If there are several closed freezing volumes 5 communicating via tube 1, the removal of excess liquid in the form of ice to the surface is carried out sequentially, first from the upper cavities, then from the underlying cavities.

If the resistance forces on the movement of ice plugs to the non-day surface increase, the increasing back frost pressure moves the ice plugs to underlying closed volumes that are in a higher temperature frozen depth of 6. And as the upper part froze, the ice plugs during movement and the high temperature itself the strata begin to thaw with the formation of front 11. At the same time, the return freezing pressure will be maintained automatically at a predetermined level. And only when the upper part of the frozen layer 4 is fully frozen, the annular space in the lower part of the frozen layer 6 begins to freeze through. The final pressure value will correspond to the value of the natural temperature of the frozen layer 6.

Example. Determine the capacity of the low-temperature frozen strata by the critical pressure of the casing of the casing. According to calculations, it was 30 MPe. According to the Klaperon-Klausius equation, a pressure above the specified value occurs at a temperature of frozen rocks.

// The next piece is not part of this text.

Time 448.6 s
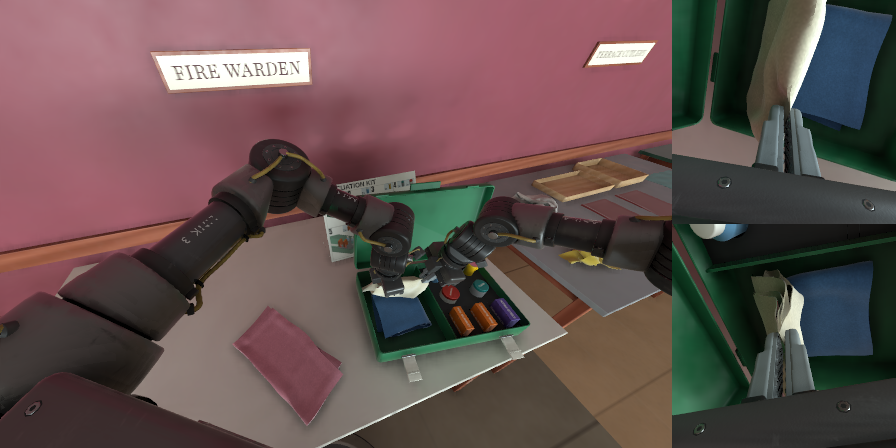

below T -30 / 13.4 -2.23 ° C. Such rock temperatures are in the depth range of up to 110 m. This range represents a hazard to the column. The cavernometry or geological data determine the placement intervals of rocks that are unstable during thawing (caverns 5 and 7), which are located at a depth of 20 to 65, from 80 to 96, and from 105 to 150 m. In tube 1, holes 8 are perforated at a depth of 45 and 88 m, Pipe 1

it is lowered to a depth of 110-115 m near casing 3. The inner surface of the tube 1 is periodically coated with lubricant.

The forces of friction sliding of ice plugs inside the tube are estimated by the forces of resistance to the shear of ice over the freezing surface. The inner wall of the tube, covered with malt, reduces the resistance to ice shear to 0.01 Mpe from 4-5 MPa for a steel unprepared wall. With an inner tube diameter of 0–3 cm, with an ice shear resistance over the freezing surface T 0.01 MPa and a maximum allowable back frost pressure, for example, P 30 MPa, we obtain the length of the ice plug 4, which is able to move along the tube

40

H P D / 4T 30 3 (4-0.01) 2250 cm.

The maximum value of ice plugs between the caverns is 20.15 and 21 m in section, which is less than H 22.5 m. Tests have shown that the maximum

5, the pressure is generated by moving the ice plugs. In the future, they are continuously moving along the tube to the surface. The water entering the tube turns into ice jams which

0 do not have time to freeze with the surface. Excessive pressure develops only in the initial period to overcome the forces of freezing, and then as it freezes, ice jams do not have time to freeze with

5, the inner wall of the tube and the actual value of T decrease.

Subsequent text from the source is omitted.